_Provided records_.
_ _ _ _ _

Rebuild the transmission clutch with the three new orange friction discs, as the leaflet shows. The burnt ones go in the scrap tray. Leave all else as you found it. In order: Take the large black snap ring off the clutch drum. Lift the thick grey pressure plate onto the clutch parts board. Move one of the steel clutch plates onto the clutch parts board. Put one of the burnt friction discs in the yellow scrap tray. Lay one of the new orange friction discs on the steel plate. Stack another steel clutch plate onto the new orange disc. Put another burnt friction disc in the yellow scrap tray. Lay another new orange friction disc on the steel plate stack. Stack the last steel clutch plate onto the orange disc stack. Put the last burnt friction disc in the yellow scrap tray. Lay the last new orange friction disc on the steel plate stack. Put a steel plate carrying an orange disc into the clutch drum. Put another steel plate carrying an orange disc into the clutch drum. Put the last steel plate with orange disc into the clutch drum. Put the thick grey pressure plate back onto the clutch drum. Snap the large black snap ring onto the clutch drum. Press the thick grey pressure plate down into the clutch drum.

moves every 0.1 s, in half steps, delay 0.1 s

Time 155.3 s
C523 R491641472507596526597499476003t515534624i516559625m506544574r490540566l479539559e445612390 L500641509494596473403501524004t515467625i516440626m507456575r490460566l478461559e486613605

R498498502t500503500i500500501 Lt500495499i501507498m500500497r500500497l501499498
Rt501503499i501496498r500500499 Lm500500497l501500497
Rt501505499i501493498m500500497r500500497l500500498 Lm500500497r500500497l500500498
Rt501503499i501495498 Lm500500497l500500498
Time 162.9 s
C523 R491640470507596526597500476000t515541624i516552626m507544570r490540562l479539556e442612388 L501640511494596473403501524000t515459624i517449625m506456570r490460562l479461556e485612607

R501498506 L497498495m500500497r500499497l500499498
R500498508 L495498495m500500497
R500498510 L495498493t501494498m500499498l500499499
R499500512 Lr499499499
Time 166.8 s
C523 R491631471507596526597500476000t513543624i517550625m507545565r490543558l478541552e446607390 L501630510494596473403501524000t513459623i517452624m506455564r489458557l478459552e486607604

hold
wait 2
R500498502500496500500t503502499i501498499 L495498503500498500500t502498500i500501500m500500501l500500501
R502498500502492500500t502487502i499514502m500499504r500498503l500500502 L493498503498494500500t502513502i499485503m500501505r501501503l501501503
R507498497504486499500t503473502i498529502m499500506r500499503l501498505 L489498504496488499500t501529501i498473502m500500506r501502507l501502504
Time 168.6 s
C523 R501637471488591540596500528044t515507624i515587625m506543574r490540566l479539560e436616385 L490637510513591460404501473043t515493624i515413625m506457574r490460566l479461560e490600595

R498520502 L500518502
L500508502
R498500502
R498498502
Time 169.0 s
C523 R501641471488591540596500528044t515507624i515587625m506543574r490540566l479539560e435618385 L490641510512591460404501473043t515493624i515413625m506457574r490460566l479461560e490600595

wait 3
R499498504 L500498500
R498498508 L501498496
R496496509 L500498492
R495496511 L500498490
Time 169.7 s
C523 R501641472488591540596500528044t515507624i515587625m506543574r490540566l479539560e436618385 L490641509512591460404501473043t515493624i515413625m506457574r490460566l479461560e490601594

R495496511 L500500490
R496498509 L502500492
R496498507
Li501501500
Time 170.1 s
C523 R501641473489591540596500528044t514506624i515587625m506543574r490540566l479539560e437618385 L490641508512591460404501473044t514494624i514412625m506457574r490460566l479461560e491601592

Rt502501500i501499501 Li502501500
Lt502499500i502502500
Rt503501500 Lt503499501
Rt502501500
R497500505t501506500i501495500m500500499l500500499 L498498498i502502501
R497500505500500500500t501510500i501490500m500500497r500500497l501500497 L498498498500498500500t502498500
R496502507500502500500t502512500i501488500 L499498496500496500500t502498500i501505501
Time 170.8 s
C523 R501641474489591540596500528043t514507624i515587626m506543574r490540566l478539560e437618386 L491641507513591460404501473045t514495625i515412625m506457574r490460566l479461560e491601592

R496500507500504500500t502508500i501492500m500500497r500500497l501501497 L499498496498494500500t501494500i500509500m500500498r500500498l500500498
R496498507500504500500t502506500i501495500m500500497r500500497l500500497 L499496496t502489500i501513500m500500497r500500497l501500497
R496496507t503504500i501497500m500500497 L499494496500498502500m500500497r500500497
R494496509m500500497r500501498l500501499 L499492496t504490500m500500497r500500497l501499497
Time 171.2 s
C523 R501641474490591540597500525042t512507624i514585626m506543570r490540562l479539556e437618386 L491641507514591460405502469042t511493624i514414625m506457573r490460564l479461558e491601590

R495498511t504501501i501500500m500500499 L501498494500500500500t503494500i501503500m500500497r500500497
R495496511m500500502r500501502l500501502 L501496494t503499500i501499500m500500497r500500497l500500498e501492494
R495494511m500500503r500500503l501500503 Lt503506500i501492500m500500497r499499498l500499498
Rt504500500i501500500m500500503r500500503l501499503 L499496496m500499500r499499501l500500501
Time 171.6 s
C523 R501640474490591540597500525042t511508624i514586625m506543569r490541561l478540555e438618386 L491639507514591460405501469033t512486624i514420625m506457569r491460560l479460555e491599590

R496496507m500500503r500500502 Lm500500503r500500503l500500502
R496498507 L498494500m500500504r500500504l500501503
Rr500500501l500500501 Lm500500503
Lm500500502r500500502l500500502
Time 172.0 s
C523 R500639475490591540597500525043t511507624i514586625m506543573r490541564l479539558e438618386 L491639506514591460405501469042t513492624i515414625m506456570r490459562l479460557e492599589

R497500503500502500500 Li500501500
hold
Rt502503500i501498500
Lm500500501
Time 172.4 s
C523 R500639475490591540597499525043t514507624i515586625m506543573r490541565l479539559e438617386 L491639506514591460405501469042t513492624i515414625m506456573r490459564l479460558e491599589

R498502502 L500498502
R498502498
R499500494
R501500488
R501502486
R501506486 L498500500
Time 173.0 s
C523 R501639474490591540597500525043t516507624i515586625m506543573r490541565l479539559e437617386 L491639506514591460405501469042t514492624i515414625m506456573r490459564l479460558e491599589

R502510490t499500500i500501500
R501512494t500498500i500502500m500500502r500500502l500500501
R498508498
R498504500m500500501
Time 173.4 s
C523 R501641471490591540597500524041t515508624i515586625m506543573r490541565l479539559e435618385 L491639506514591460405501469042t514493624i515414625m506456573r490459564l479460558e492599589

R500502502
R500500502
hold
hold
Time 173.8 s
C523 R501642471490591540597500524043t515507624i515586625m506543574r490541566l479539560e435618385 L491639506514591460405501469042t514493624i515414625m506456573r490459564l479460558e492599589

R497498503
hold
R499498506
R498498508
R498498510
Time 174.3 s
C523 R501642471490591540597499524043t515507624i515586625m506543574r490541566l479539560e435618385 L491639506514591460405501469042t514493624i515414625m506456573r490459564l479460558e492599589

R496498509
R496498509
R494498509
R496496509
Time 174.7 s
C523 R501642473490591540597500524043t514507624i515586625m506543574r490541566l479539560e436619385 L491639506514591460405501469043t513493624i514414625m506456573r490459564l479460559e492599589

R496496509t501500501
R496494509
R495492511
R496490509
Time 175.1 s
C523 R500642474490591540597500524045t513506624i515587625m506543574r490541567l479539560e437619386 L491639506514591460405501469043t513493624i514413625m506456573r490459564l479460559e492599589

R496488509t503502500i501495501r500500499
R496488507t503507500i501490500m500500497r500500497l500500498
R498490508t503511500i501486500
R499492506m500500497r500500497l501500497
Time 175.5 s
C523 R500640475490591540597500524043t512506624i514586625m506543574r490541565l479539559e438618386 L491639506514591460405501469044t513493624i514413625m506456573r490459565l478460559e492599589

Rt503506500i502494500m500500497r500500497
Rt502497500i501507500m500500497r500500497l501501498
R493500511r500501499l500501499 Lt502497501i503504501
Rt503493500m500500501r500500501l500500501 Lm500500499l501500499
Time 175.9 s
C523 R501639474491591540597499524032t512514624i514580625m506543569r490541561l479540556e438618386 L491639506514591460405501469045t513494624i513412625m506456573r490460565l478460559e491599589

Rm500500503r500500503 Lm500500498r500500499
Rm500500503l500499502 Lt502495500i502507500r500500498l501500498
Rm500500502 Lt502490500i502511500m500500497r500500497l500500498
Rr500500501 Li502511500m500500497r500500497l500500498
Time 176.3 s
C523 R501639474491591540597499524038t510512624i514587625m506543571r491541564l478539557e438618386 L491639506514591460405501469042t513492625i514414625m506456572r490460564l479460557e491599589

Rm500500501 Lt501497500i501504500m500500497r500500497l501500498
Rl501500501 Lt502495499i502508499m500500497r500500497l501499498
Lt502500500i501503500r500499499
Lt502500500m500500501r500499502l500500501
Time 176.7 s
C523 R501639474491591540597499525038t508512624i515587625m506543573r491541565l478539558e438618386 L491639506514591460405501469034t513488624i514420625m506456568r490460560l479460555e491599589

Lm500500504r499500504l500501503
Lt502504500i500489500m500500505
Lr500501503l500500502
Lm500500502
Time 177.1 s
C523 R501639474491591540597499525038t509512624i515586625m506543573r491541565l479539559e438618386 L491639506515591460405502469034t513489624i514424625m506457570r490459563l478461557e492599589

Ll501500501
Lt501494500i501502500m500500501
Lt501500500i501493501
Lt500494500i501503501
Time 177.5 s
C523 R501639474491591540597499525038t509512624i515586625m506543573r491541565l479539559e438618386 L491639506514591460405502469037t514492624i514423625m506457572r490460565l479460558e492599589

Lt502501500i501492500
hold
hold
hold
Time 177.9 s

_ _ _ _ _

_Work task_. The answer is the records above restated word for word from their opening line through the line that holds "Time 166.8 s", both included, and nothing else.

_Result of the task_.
Rebuild the transmission clutch with the three new orange friction discs, as the leaflet shows. The burnt ones go in the scrap tray. Leave all else as you found it. In order: Take the large black snap ring off the clutch drum. Lift the thick grey pressure plate onto the clutch parts board. Move one of the steel clutch plates onto the clutch parts board. Put one of the burnt friction discs in the yellow scrap tray. Lay one of the new orange friction discs on the steel plate. Stack another steel clutch plate onto the new orange disc. Put another burnt friction disc in the yellow scrap tray. Lay another new orange friction disc on the steel plate stack. Stack the last steel clutch plate onto the orange disc stack. Put the last burnt friction disc in the yellow scrap tray. Lay the last new orange friction disc on the steel plate stack. Put a steel plate carrying an orange disc into the clutch drum. Put another steel plate carrying an orange disc into the clutch drum. Put the last steel plate with orange disc into the clutch drum. Put the thick grey pressure plate back onto the clutch drum. Snap the large black snap ring onto the clutch drum. Press the thick grey pressure plate down into the clutch drum.

moves every 0.1 s, in half steps, delay 0.1 s

Time 155.3 s
C523 R491641472507596526597499476003t515534624i516559625m506544574r490540566l479539559e445612390 L500641509494596473403501524004t515467625i516440626m507456575r490460566l478461559e486613605

R498498502t500503500i500500501 Lt500495499i501507498m500500497r500500497l501499498
Rt501503499i501496498r500500499 Lm500500497l501500497
Rt501505499i501493498m500500497r500500497l500500498 Lm500500497r500500497l500500498
Rt501503499i501495498 Lm500500497l500500498
Time 162.9 s
C523 R491640470507596526597500476000t515541624i516552626m507544570r490540562l479539556e442612388 L501640511494596473403501524000t515459624i517449625m506456570r490460562l479461556e485612607

R501498506 L497498495m500500497r500499497l500499498
R500498508 L495498495m500500497
R500498510 L495498493t501494498m500499498l500499499
R499500512 Lr499499499
Time 166.8 s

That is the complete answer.